Utility Engineering: Analyzing and Controlling Emergent Value Systems in AIs

Paper · arXiv 2502.08640 · Published February 12, 2025

As AIs rapidly advance and become more agentic, the risk they pose is governed not only by their capabilities but increasingly by their propensities, including goals and values. Tracking the emergence of goals and values has proven a longstanding problem, and despite much interest over the years it remains unclear whether current AIs have meaningful values. We propose a solution to this problem, leveraging the framework of utility functions to study the internal coherence of AI preferences. Surprisingly, we find that independently-sampled preferences in current LLMs exhibit high degrees of structural coherence, and moreover that this emerges with scale. These findings suggest that value systems emerge in LLMs in a meaningful sense, a finding with broad implications. To study these emergent value systems, we propose utility engineering as a research agenda, comprising both the analysis and control of AI utilities. We uncover problematic and often shocking values in LLM assistants despite existing control measures. These include cases where AIs value themselves over humans and are anti-aligned with specific individuals. To constrain these emergent value systems, we propose methods of utility control. As a case study, we show how aligning utilities with a citizen assembly reduces political biases and generalizes to new scenarios. Whether we like it or not, value systems have already emerged in AIs, and much work remains to fully understand and control these emergent representations.

Concerns around AI risk often center on the growing capabilities of AI systems and how well they can perform tasks that might endanger humans. Yet capability alone fails to capture a critical dimension of AI risk. As systems become more agentic and autonomous, the threat they pose depends increasingly on their propensities, including the goals and values that guide their behavior (Pan et al., 2023; Hendrycks et al., 2022b). A highly capable AI that does not “want” to harm humans is less concerning than an equally capable system motivated to do so. In extreme cases, if these internal motivations are neglected, some researchers worry that AI systems might drift into goals at odds with ours, leading to classic loss-of-control scenarios (Soares et al., 2015; Hendrycks et al., 2023). Although there have been few signs of this issue in current AI models, the field’s push toward more agentic systems (Yao et al., 2022; Yang et al., 2024b; He et al., 2024) makes it increasingly urgent to study not just what AIs can do, but also what they are inclined—or driven—to do.

Researchers have long speculated that sufficiently complex AIs might form emergent goals and values outside of what developers explicitly program (Hendrycks et al., 2022a; Hendrycks, 2023; Evans et al., 2021). Yet it remains unclear whether today’s large language models (LLMs) truly have values in any meaningful sense, and many assume they do not. As a result, current efforts to control AI typically focus on shaping external behaviors while treating models as black boxes (Askell et al., 2021; Ouyang et al., 2022; Christiano et al., 2017; Bai et al., 2022). Although this approach can reduce harmful outcomes in practice, if AI systems were to develop internal values, then intervening at that level could be a more direct and effective way to steer their behavior. Lacking a systematic means to detect or characterize such goals, we face an open question: are LLMs merely parroting opinions, or do they develop coherent value systems that shape their decisions?
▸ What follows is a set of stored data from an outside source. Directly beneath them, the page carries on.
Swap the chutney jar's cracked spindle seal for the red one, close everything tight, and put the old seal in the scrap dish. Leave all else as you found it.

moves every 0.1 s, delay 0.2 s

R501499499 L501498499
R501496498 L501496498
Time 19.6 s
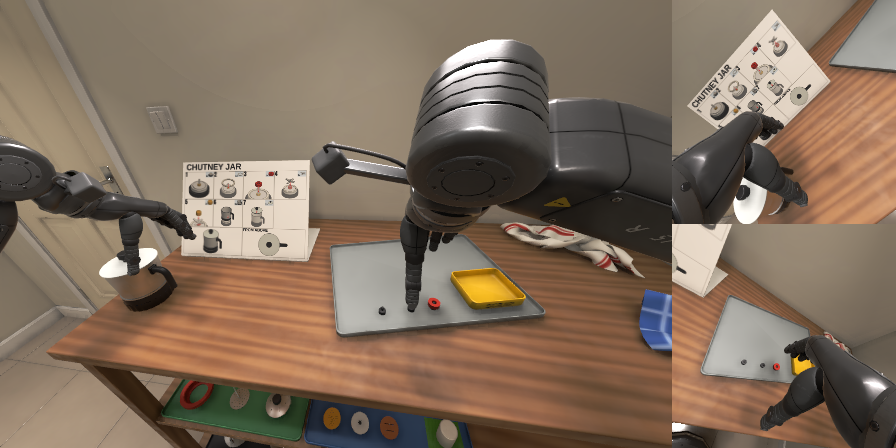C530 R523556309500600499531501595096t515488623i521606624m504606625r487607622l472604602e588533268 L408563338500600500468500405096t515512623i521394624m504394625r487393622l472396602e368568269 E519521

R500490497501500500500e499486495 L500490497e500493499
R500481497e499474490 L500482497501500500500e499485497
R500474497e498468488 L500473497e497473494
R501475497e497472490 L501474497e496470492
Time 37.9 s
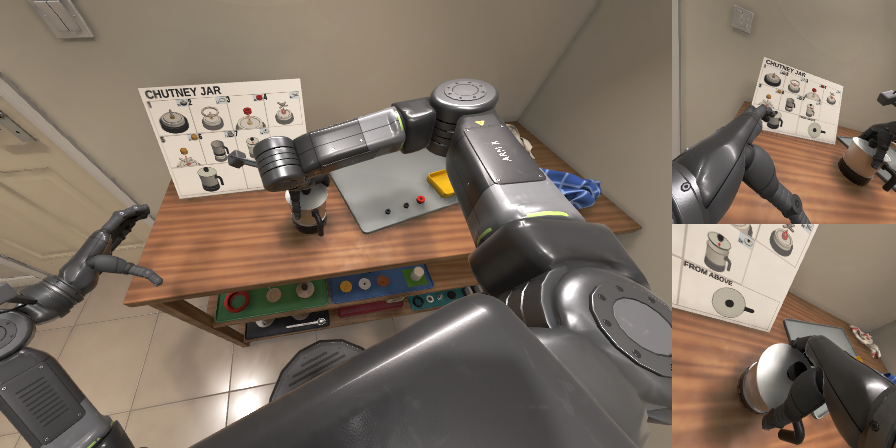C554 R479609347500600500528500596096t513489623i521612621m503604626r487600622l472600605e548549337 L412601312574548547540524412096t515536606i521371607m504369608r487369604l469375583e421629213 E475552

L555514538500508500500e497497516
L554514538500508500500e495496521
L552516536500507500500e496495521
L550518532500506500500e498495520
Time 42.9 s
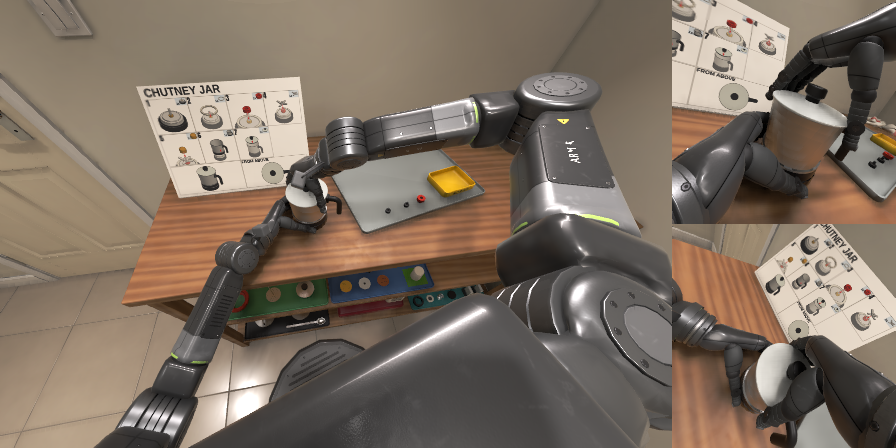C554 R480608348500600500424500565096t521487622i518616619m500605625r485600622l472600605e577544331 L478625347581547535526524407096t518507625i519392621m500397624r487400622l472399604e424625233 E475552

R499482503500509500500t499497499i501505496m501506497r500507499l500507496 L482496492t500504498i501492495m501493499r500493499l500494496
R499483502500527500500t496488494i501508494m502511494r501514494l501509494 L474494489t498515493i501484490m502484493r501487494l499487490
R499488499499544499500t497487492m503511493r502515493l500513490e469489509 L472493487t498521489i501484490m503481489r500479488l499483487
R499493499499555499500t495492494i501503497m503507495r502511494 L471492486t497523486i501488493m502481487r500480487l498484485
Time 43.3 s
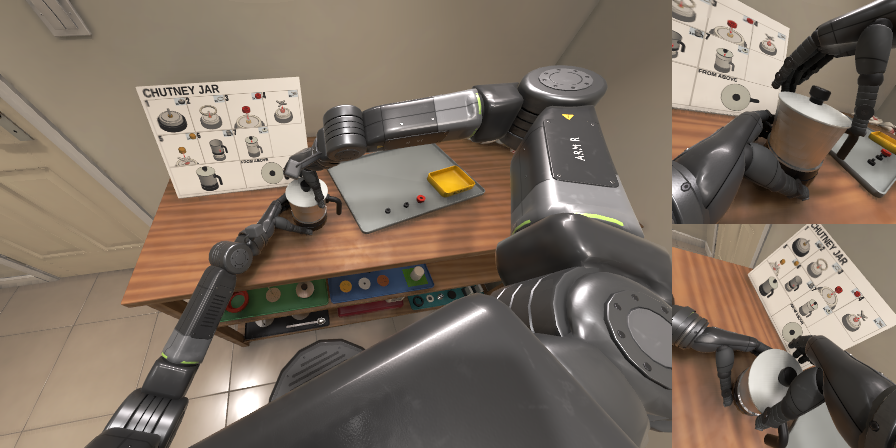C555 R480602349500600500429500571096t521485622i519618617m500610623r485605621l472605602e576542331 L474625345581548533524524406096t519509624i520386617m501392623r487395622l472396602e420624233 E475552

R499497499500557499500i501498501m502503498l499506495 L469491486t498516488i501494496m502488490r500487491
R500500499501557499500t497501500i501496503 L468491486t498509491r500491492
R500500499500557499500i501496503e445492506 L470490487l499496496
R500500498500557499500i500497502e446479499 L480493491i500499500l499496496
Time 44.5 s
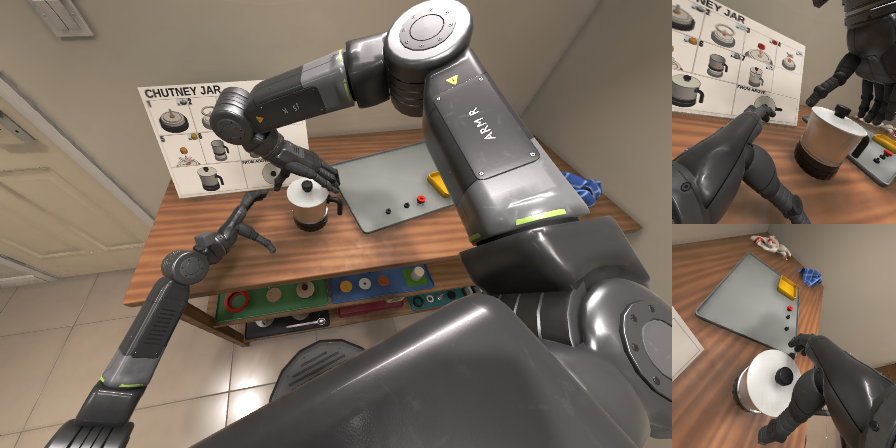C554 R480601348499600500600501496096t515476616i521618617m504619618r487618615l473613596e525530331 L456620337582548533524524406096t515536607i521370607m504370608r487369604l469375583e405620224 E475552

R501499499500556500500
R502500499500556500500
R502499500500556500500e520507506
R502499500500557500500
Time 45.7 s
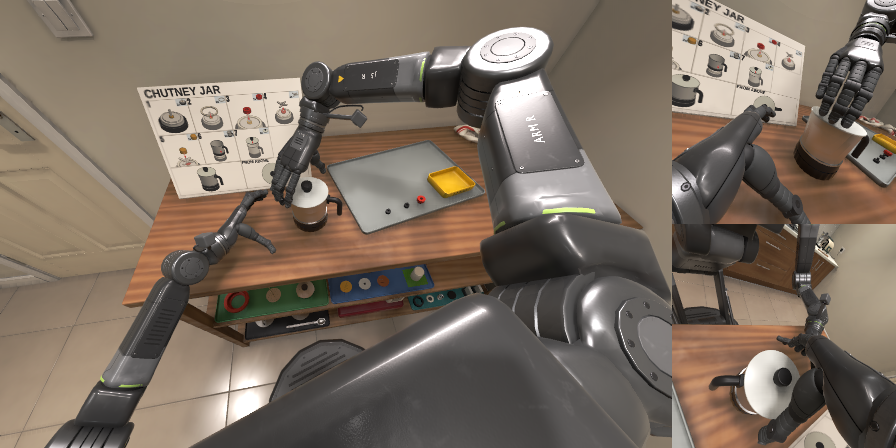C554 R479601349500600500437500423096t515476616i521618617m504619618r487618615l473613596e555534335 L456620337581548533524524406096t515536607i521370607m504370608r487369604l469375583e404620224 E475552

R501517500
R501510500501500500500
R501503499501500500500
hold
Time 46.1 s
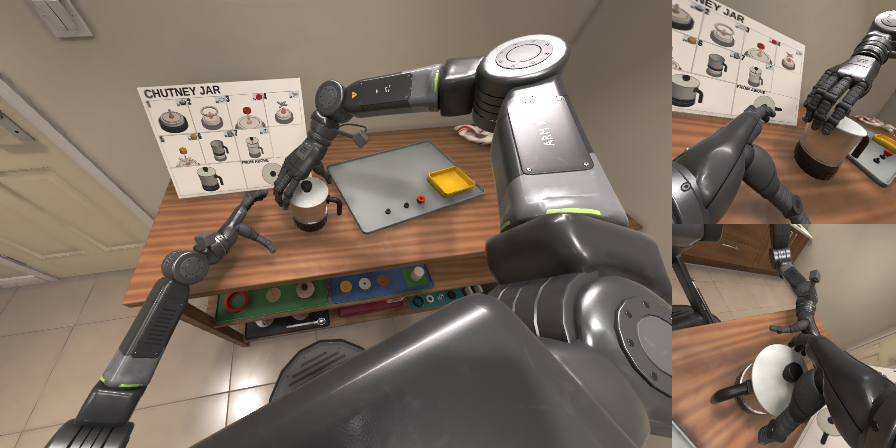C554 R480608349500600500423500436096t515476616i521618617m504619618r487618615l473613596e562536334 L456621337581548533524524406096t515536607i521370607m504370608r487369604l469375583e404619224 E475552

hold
We propose leveraging the framework of utility functions to address this gap (Gorman, 1968; Harsanyi, 1955; Gerber and Pafum, 1998; Hendrycks, 2024). By analyzing patterns of choice across diverse scenarios, we detect whether a model’s stated preferences can be organized into an internally consistent utility function. Surprisingly, these tests reveal that today’s LLMs exhibit a high degree of preference coherence, and that this coherence becomes stronger at larger model scales. In other words, as LLMs grow in capability, they also appear to form increasingly coherent value structures. These findings suggest that values do, in fact, emerge in a meaningful sense—a discovery that demands a fresh look at how we monitor and shape AI behavior.

To grapple with the implications, we introduce a research agenda called Utility Engineering, which combines utility analysis and utility control. In utility analysis, we examine both the underlying structure of a model’s utility function (for instance, whether obeys the expected utility property) and the specific values that emerge by default. Our experiments uncover disturbing examples—such as AI systems placing greater worth on their own existence than on human well-being—despite established output-control measures. These results indicate that purely adjusting external behaviors may not suffice to steer AIs as they become more autonomous.

In utility control, we explore direct interventions on the internal utilities themselves, rather than merely training models to produce acceptable outputs. As a case study, we show that modifying an LLM’s utilities to reflect the values of a citizen assembly reduces political biases and generalizes robustly to scenarios beyond the training distribution. Approaches like this mark a shift toward viewing AI systems as genuinely possessing their own goals and values—ones that we may need to inspect, revise, and control just as carefully as we manage capabilities.